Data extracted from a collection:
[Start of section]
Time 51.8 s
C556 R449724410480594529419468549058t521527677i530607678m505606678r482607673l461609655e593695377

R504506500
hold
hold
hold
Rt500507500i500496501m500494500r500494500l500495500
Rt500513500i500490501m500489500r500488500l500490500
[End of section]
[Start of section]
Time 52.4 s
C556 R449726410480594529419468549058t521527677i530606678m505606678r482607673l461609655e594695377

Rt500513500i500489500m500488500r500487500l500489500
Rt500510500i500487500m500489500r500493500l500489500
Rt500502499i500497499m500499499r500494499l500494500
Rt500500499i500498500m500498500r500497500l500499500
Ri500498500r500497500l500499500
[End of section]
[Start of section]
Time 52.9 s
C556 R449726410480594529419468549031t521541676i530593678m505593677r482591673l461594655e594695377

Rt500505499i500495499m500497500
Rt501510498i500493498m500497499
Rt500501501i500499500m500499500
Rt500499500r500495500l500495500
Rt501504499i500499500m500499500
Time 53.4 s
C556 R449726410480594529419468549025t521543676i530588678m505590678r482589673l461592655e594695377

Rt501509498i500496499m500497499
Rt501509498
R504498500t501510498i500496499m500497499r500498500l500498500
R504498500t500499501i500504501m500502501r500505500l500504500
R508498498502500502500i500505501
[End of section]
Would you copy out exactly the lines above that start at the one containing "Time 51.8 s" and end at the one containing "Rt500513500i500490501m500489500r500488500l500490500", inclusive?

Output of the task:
Time 51.8 s
C556 R449724410480594529419468549058t521527677i530607678m505606678r482607673l461609655e593695377

R504506500
hold
hold
hold
Rt500507500i500496501m500494500r500494500l500495500
Rt500513500i500490501m500489500r500488500l500490500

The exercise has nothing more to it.